Aimer Porsche, aimer rouler

« Nous, la première chose, c’est aller rouler et partager cette passion (…) Quand on a la chance de rencontrer des gens qui s’intéressent au club, c’est ce qu’on leur précise. S’ils aiment Porsche et qu’ils aiment rouler… », commence Jean-Nicolas Rousselot, « …Ils ont frappé à la bonne porte », poursuit Enrico Caruso.

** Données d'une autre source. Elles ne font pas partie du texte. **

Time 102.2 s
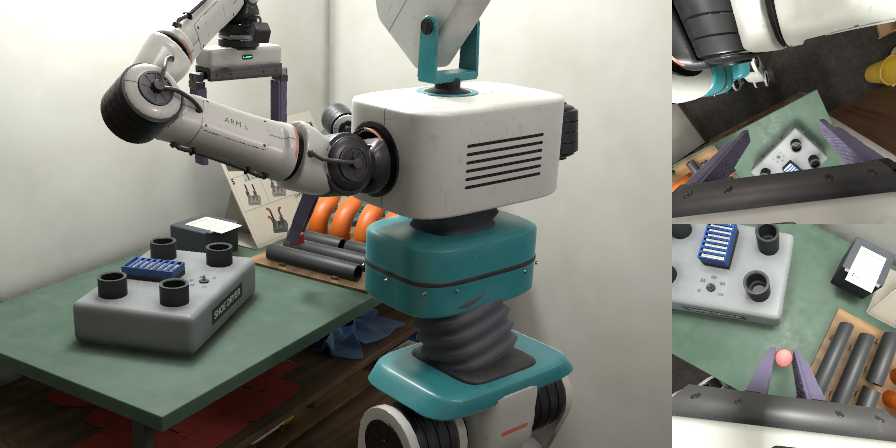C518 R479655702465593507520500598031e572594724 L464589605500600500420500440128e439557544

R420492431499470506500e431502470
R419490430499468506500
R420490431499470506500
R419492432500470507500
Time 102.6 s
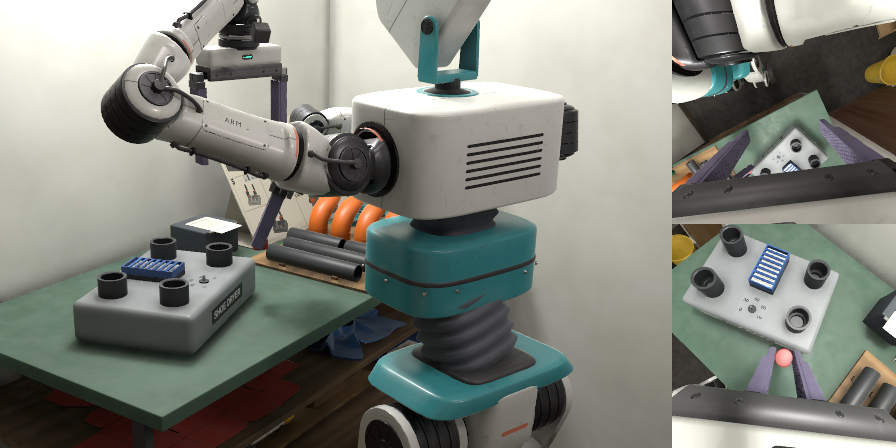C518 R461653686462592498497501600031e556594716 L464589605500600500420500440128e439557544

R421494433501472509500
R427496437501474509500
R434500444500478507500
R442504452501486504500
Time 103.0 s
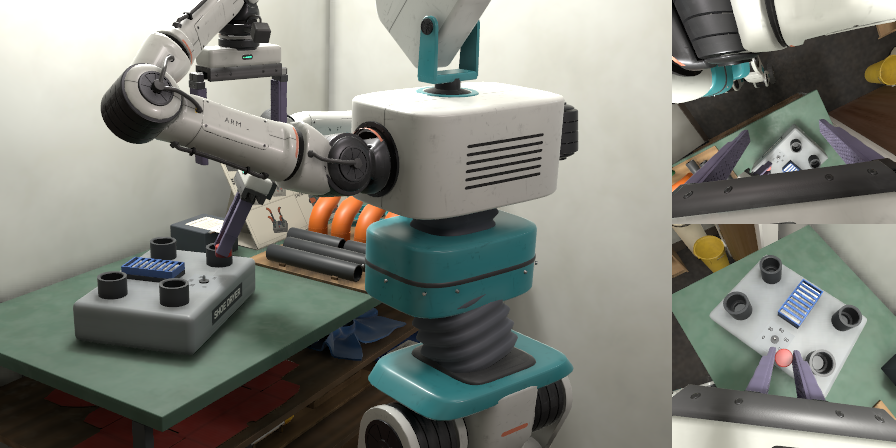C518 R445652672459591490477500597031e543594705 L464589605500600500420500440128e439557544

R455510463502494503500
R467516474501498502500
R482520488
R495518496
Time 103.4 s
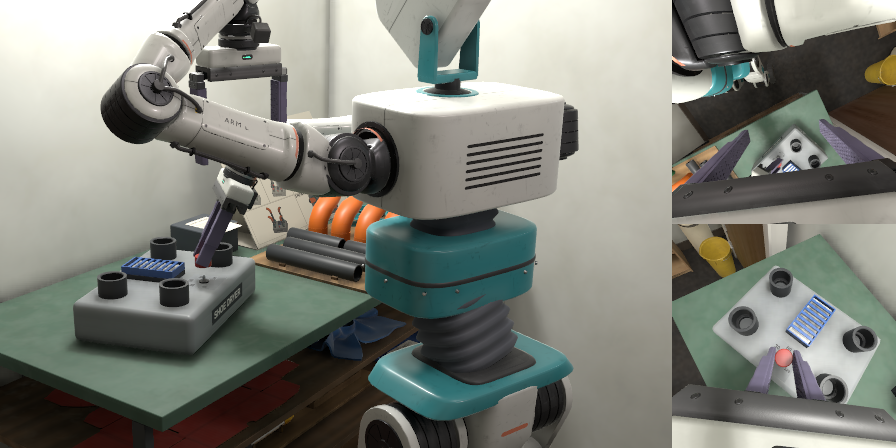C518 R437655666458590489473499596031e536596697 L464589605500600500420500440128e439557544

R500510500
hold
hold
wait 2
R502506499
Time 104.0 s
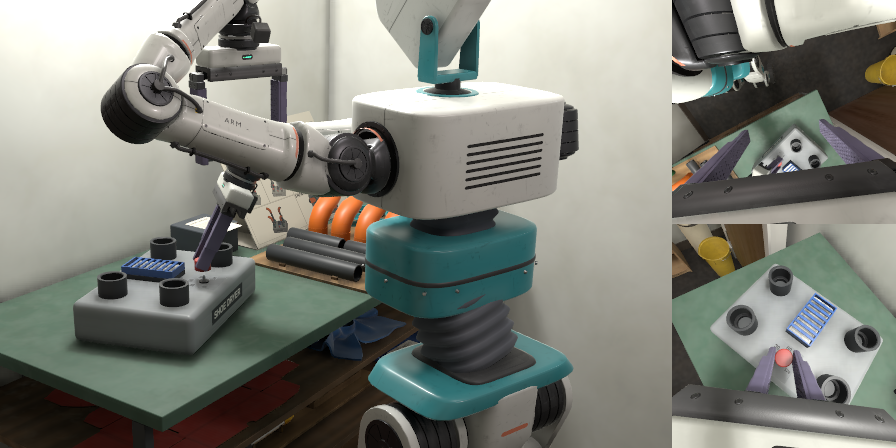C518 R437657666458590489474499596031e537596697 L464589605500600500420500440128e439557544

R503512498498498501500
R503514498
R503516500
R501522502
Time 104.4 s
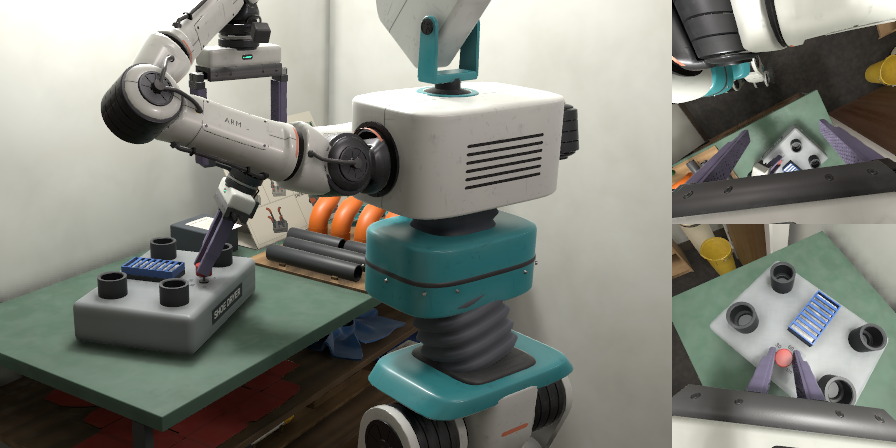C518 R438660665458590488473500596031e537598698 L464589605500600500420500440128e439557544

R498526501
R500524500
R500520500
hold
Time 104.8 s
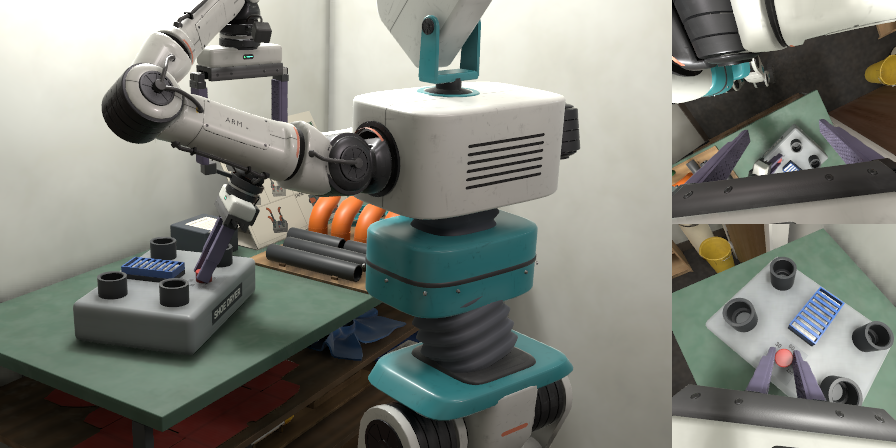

À ce jour, le Porsche Club de Monaco compte 70 membres, un chiffre toujours à la baisse en début d’année où il faut renouveler son adhésion. Une centaine d’adhérents, c’est un objectif pour vous ? « Peut-être, c’est faisable en 2023 », sourit le vice-président. Pour rejoindre cette (grande) famille, il faut d’abord être parrainé par deux membres actuels, un processus commun à de nombreux clubs du genre. « Ce qu’on aime, c’est partager un café avec la personne qui nous a contacté pour rejoindre le club. On lui explique notre vision des choses et si ça matche, c’est bon », expose le fondateur du Club. Comptez une cotisation annuelle s’élevant à 250 euros – de quoi financer un repas d’été, un dîner de fin d’année, une assemblée générale et le Yearbook de fin d’année – et le tour est joué.

Résidents mais pas seulement

Parmi ces 70 membres, « 50% sont résidents de la Principauté, 50% viennent d’ailleurs et 10% sont des femmes », nous indique-t-on. Le Club séduit au-delà des frontières monégasques, notamment en région Sud mais aussi de contrées beaucoup plus éloignées. « Un jour, je reçois un coup de fil avec écrit « Guyane ». Mon interlocuteur au téléphone me dit qu’il a une maison à Grasse et qu’il voudrait s’inscrire (sourires). Il est là deux mois par an, il participe à une sortie et il adore », s’exclame Enrico Caruso. Si tous les passionnés sont les bienvenus, la seule règle à laquelle ils ne peuvent déroger est la localisation de départ des sorties : la Principauté.

Le président et son ami expliquent appliquer une politique « de la porte ouverte ». Comprenons par-là que le Porsche Club de Monaco reçoit régulièrement ses homologues situés en France, Allemagne ou encore en Turquie. L’occasion d’organiser des sorties communes et de rencontrer les porschistes à l’international.